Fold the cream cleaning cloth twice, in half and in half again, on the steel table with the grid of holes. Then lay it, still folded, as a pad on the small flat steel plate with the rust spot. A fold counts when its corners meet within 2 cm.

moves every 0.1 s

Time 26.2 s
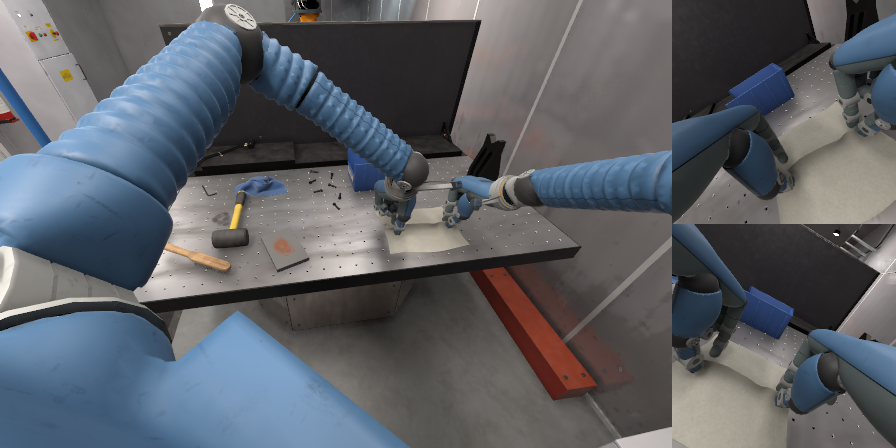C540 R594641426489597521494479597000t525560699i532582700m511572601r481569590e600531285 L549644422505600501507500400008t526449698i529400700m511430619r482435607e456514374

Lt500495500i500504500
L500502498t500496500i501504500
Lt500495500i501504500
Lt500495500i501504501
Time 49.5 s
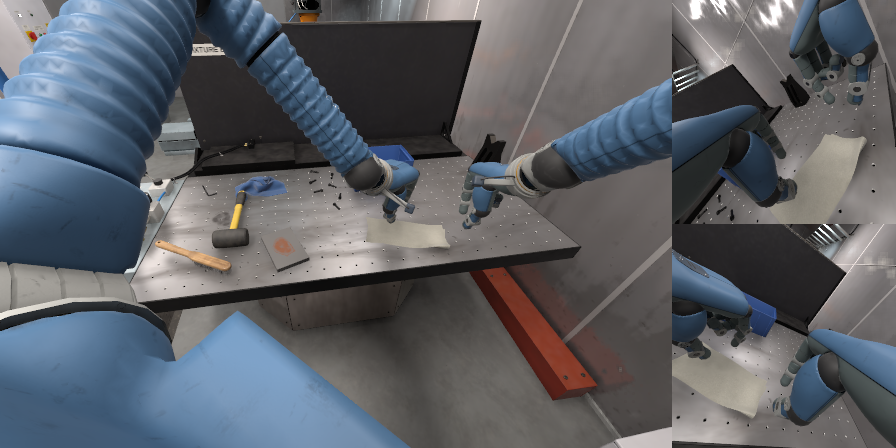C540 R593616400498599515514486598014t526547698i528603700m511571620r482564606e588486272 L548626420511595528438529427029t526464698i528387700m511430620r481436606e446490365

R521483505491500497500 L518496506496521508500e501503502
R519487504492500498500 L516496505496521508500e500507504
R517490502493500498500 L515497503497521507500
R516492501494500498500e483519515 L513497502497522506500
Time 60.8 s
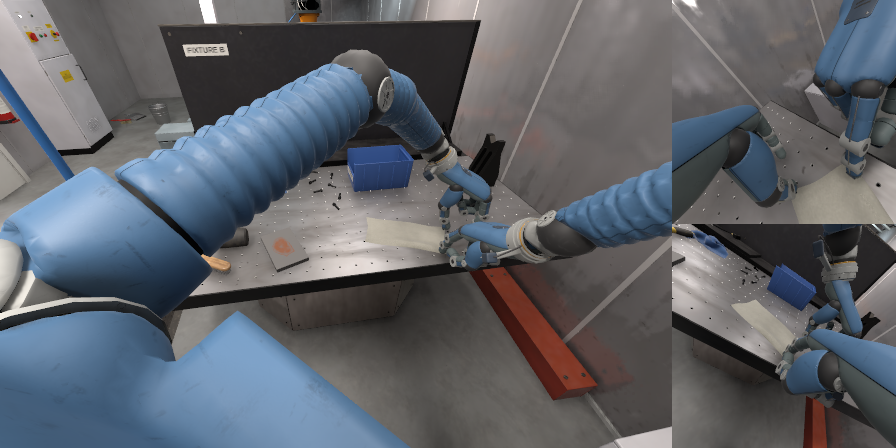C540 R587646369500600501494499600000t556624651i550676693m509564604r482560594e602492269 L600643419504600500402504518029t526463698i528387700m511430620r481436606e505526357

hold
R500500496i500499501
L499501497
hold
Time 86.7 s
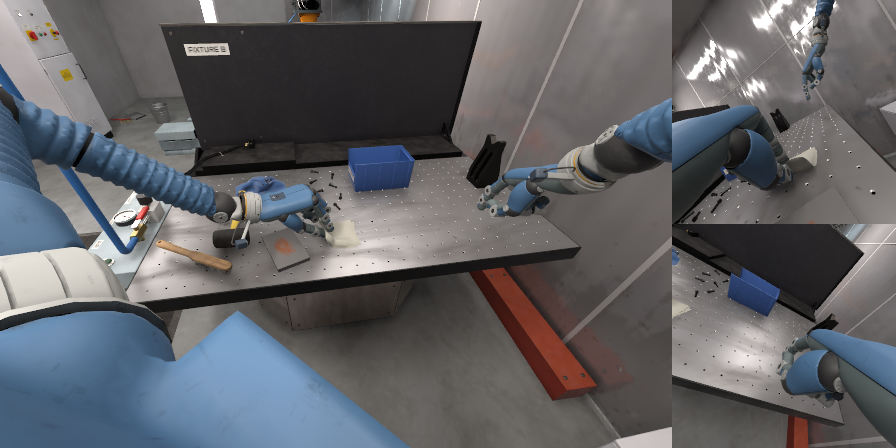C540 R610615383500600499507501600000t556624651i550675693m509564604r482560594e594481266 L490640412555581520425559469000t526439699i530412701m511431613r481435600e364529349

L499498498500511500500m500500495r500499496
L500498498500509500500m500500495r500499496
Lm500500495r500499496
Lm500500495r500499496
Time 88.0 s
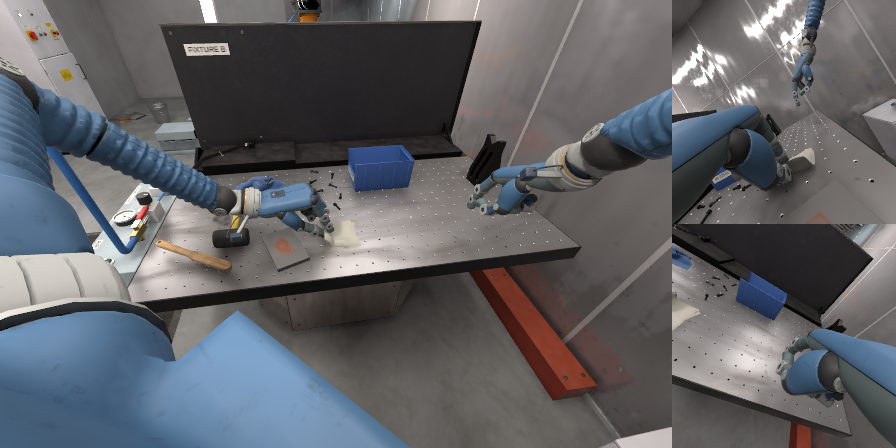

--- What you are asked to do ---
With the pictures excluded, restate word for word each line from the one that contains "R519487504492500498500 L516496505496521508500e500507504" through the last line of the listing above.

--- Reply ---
R519487504492500498500 L516496505496521508500e500507504
R517490502493500498500 L515497503497521507500
R516492501494500498500e483519515 L513497502497522506500
Time 60.8 s
C540 R587646369500600501494499600000t556624651i550676693m509564604r482560594e602492269 L600643419504600500402504518029t526463698i528387700m511430620r481436606e505526357

hold
R500500496i500499501
L499501497
hold
Time 86.7 s
C540 R610615383500600499507501600000t556624651i550675693m509564604r482560594e594481266 L490640412555581520425559469000t526439699i530412701m511431613r481435600e364529349

L499498498500511500500m500500495r500499496
L500498498500509500500m500500495r500499496
Lm500500495r500499496
Lm500500495r500499496
Time 88.0 s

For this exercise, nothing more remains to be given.